[SOLVED] Using SGD on MNIST dataset with Pytorch, loss not decreasing

Using SGD on MNIST dataset with Pytorch, loss not decreasing

I tried to use SGD on MNIST dataset with batch size of 32, but the loss does not decrease at all. I checked my model, loss function and read documentation but couldn't figure out what I've done wrong.

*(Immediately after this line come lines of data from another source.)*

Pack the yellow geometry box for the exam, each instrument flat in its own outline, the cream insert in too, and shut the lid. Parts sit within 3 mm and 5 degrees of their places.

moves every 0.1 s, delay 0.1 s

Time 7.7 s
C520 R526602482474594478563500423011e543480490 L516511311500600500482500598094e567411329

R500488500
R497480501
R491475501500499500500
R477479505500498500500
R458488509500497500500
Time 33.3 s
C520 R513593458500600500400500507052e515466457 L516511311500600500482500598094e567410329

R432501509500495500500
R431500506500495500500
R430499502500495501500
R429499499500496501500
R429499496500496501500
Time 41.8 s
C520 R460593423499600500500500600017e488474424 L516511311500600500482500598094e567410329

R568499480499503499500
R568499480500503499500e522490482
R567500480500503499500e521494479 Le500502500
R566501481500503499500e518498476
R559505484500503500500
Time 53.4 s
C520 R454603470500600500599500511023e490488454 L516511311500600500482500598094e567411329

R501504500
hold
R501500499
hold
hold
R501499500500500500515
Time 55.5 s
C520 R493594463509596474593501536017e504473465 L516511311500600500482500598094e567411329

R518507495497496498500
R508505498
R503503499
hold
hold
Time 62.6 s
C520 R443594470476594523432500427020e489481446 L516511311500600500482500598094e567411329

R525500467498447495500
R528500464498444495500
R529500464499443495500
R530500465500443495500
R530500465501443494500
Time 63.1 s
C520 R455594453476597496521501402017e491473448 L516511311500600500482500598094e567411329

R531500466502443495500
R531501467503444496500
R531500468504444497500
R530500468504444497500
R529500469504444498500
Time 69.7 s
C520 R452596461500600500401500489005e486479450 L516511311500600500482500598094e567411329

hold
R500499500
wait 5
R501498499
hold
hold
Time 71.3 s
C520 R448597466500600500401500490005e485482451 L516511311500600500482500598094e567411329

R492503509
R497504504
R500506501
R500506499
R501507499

I defined my neural network as below

class classification(nn.Module):
def __init__(self):
    super(classification, self).__init__()
    
    # construct layers for a neural network
    self.classifier1 = nn.Sequential(
        nn.Linear(in_features=28*28, out_features=20*20),
        nn.Sigmoid(),
    ) 
    self.classifier2 = nn.Sequential(
        nn.Linear(in_features=20*20, out_features=10*10),
        nn.Sigmoid(),
    ) 
    self.classifier3 = nn.Sequential(
        nn.Linear(in_features=10*10, out_features=10),
        nn.LogSoftmax(dim=1),
    ) 
    
    
def forward(self, inputs):                 # [batchSize, 1, 28, 28]
    x = inputs.view(inputs.size(0), -1)    # [batchSize, 28*28]
    x = self.classifier1(x)                # [batchSize, 20*20]
    x = self.classifier2(x)                # [batchSize, 10*10]
    out = self.classifier3(x)              # [batchSize, 10]
    
    return out

And I defined my training process as below


classifier = classification().to("cuda")
#optimizer
optimizer = torch.optim.SGD(classifier.parameters(), lr=learning_rate_value)
#loss function
criterion = nn.NLLLoss()
batch_size=32
epoch = 30
#array to save loss history
loss_train_arr=np.zeros(epoch)

#used DataLoader to make split batch
batched_train = torch.utils.data.DataLoader(training_set, batch_size, shuffle=True)

for i in range(epoch):
    
    loss_train=0
    
    #train and compute loss, accuracy
    for img, label in batched_train:
        img=img.to(device)
        label=label.to(device)

        optimizer.zero_grad()
        predicted = classifier(img)
        
        label_predicted = torch.argmax(predicted,dim=1)
        loss = criterion(predicted, label)
        loss.backward
        optimizer.step()
        loss_train += loss.item()
        
    loss_train_arr[i]=loss_train/(len(batched_train.dataset)/batch_size)

I am using a model with LogSoftmax layer, so my loss function seems right. But the loss does not decrease at all.

Solution

If the code you posted is the exact code you use, the problem is that you don't actually call backward on the loss (missing parentheses ()).